Esconde-se em densas trevas
onde dançam estrelas miúdas
no sussurrar da maré.
Sinto-me às vezes tão pequeno
... como uma gota no oceano.
1995

NOITE ESCURA

Noite escura, companheira vadia de velhas vielas e do frio nas costelas; plangem guitarras tristes, gemidos ardentes duma voz castiça, fado de canalhas e coristas; procuro num corpo aconchego e num corpo de meretriz poesia; nos ladrilhos da minha rua já não roda o pião, joga-se vida e morte, azar e sorte, esconde-se o ás; esposa fiel e amada em noite escura deitada nua noutra cama que não a sua; sobe a parada, uma bala perdida, ferida rasgada em peito aberto, vida roubada... desce o pano, vence a morte. Fosse minha doce sorte e meu medo menos forte, de morte matada mataria, de morte morrida morreria, do que envolto em noite escura, fugitivo sem qualquer destino.
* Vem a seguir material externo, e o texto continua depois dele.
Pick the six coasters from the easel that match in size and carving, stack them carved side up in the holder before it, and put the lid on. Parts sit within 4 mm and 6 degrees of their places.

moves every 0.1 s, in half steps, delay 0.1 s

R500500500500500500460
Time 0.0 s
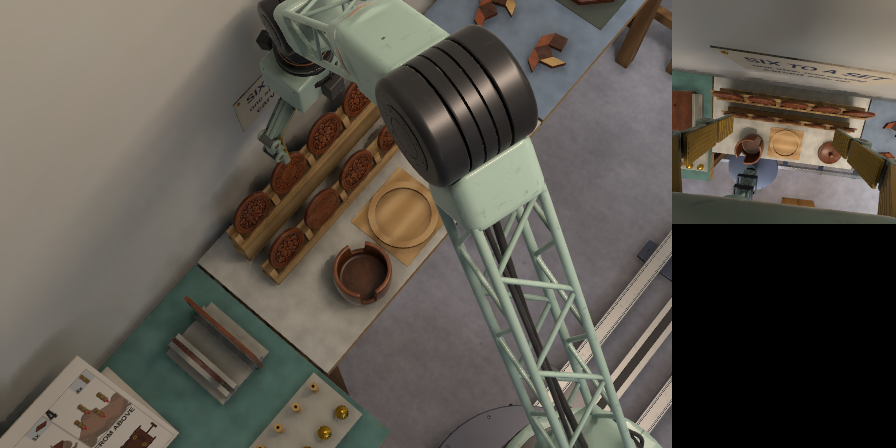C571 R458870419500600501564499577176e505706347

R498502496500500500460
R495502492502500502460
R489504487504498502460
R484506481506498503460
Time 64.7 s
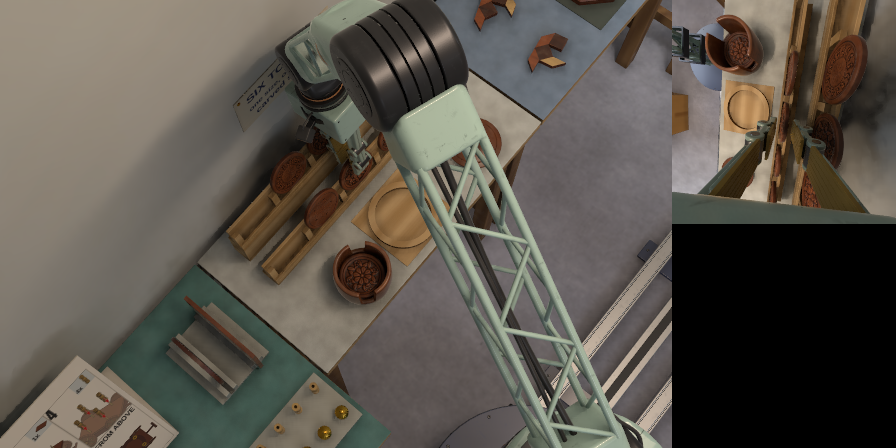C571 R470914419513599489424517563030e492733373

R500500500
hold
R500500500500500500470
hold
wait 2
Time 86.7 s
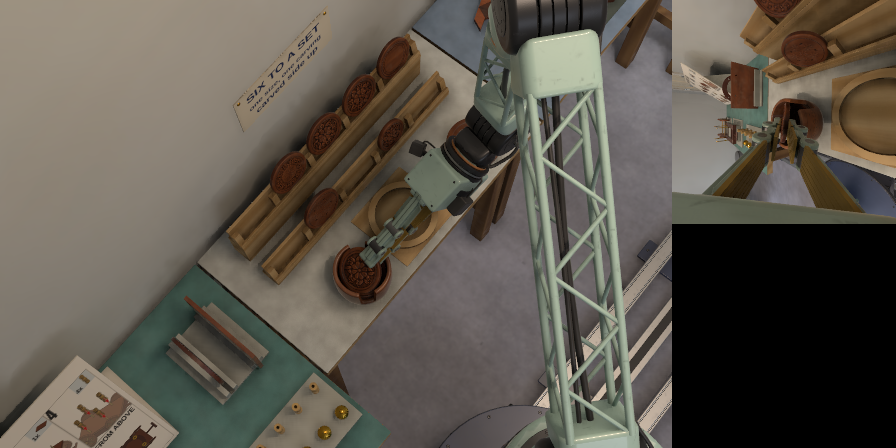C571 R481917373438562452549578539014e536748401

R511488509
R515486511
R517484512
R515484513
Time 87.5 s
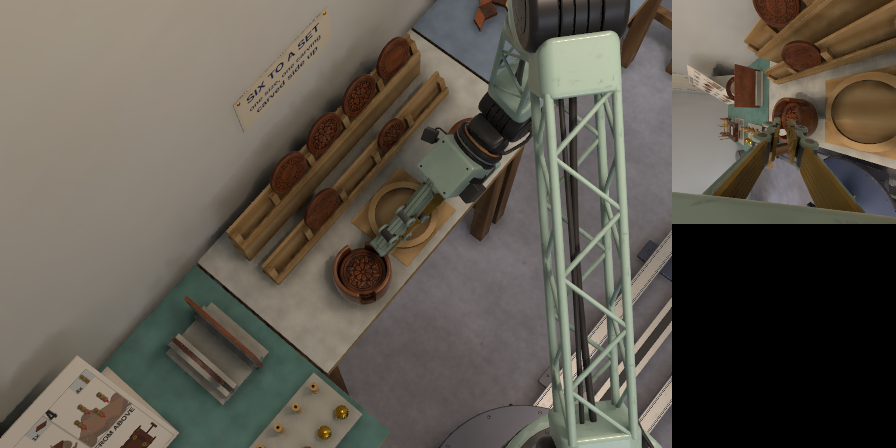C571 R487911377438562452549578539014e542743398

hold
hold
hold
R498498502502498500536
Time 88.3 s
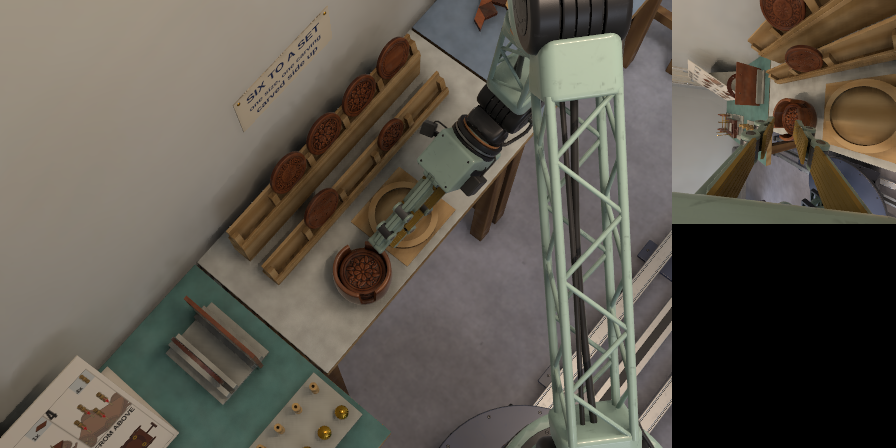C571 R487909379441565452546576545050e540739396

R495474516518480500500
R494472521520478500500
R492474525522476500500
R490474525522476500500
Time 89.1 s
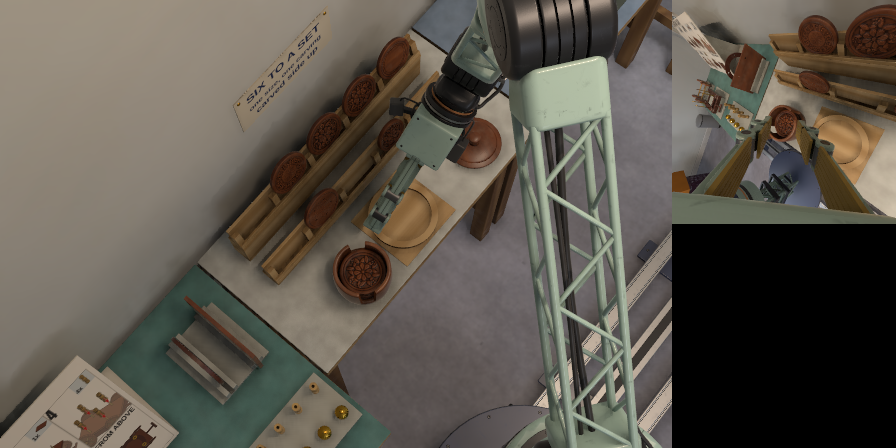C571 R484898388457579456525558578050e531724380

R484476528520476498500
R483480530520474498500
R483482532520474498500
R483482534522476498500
Houve um dia... todos nós fomos heróis, matámos índios, fomos cowboys, fomos polícias e ladrões, fomos crianças com ilusões.


1994

quinta-feira, dezembro 01, 2005

SEM COMENTÁRIOS

SEM TI

Sem ti sou um corpo cheio sem vazão,
um coração enfermo sem razão,
uma causa na gaveta esquecida,
um filho bastardo da desdita.
Sem ti sou um Che sem Cuba nem revolução
perdido à sorte p'las ditaduras da vida
como num beco escuro e sem saída,
um barco já sem remos, à deríva no mar
sem saber como amar, um velho tonto,
cansado, amargo, um ébrio céptico
nos braços duma ilusão, uma pedra
à toa p'lo chão
18ABR03

EM SEGREDO


Mentiria se dissesse que não me dá prazer olhar-te, observar-te em segredo, de soslaio, imaginar-te, os teus braços e as tuas pernas como amplexos, embrulhados nos meus braços, nas minhas pernas, as bocas síamesas, as línguas esfomeadas dum tesão sem travão, num duelo devasso p'lo sofá, p'lo chão da sala, numa cozinha mal-iluminada, p'los lençóis anelantes de uma cama desarrumada, bandeira branca que tu ergues, desfraldada, querúbinica musa qu'ao poeta se entrega entre odes, suspiros e estrofes. Invento-te, uma e outra vez no deleite de uma febre que me consome, no lânguido roçagar da tua nudez na minha tez. Calo-te do meu corpo frio, duma memória ainda quente onde sem saber estiveste presente; calo-me das mãos suadas e da ausência do teu corpo no meu, da guerra que ninguém venceu. Em segredo, largo um beijo húmido no vazio do teu sexo.

5JAN03

TENHO UMA CANETA

Sou um amante de amores imperfeitos,
um náufrago à beira da praia, afogado;
não tenho bandeira, não tenho namorada,
tenho uma caneta, invento amor.
Sou um rebelde sem causa, sem arma
e com palavras carregadas de fel
com que a pena pinta a minha vida.
Não tenho metas, não busco compromissos,
tenho uma caneta e invento a minha história.